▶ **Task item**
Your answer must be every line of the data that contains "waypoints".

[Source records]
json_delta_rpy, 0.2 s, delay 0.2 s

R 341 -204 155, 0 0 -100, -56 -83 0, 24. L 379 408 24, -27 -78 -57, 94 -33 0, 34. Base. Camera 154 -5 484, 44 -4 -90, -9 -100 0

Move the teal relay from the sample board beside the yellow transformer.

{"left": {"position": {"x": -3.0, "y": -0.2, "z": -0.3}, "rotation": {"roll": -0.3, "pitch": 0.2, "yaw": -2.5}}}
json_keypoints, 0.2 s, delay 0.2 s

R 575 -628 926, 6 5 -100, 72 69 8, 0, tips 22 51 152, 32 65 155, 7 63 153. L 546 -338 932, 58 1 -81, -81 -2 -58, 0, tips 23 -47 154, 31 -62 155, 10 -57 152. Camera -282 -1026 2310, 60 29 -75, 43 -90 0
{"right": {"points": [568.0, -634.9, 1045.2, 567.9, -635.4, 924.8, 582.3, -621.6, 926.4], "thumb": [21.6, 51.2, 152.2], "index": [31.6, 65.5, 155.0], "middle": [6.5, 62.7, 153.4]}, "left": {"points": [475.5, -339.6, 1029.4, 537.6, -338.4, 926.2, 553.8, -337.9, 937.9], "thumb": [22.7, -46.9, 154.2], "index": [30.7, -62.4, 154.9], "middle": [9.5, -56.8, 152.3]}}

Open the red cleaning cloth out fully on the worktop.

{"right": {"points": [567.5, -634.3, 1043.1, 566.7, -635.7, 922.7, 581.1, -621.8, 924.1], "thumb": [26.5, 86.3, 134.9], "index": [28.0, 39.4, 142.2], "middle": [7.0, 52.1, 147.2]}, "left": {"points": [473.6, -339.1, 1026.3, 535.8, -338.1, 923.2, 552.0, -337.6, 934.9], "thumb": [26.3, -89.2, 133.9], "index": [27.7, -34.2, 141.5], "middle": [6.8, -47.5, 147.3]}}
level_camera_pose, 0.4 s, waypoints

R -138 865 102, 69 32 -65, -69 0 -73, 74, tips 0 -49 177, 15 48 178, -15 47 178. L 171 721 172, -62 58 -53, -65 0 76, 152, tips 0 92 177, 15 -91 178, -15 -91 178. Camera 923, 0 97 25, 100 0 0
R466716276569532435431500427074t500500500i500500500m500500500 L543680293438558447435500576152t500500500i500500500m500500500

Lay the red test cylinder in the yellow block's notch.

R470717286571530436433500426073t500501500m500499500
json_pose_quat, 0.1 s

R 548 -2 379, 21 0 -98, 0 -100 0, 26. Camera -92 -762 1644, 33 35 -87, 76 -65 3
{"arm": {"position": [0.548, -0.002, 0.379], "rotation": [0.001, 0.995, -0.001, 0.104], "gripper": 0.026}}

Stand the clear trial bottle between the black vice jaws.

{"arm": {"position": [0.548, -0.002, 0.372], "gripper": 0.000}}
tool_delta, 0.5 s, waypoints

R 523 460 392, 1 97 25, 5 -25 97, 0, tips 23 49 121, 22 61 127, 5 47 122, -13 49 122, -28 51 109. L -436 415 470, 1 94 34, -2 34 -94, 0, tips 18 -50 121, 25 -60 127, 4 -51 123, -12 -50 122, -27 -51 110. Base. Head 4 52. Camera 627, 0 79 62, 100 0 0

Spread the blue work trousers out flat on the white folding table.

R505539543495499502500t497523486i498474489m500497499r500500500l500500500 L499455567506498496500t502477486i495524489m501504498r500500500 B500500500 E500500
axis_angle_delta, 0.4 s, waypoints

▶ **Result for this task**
level_camera_pose, 0.4 s, waypoints
tool_delta, 0.5 s, waypoints
axis_angle_delta, 0.4 s, waypoints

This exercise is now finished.